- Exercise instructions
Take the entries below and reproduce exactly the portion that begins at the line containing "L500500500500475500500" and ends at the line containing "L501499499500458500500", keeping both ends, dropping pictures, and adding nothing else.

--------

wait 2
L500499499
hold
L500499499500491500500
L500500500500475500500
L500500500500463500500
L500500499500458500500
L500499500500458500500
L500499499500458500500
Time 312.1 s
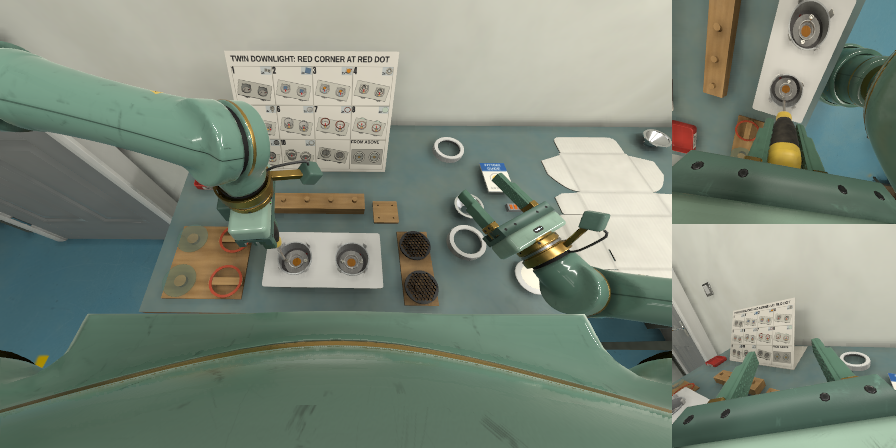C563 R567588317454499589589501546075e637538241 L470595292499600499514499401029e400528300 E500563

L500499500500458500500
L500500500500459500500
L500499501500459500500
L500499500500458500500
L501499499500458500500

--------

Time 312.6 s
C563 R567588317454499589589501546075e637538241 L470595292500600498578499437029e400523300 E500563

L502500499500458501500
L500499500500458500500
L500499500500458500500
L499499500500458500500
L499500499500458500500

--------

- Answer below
L500500500500475500500
L500500500500463500500
L500500499500458500500
L500499500500458500500
L500499499500458500500
Time 312.1 s
C563 R567588317454499589589501546075e637538241 L470595292499600499514499401029e400528300 E500563

L500499500500458500500
L500500500500459500500
L500499501500459500500
L500499500500458500500
L501499499500458500500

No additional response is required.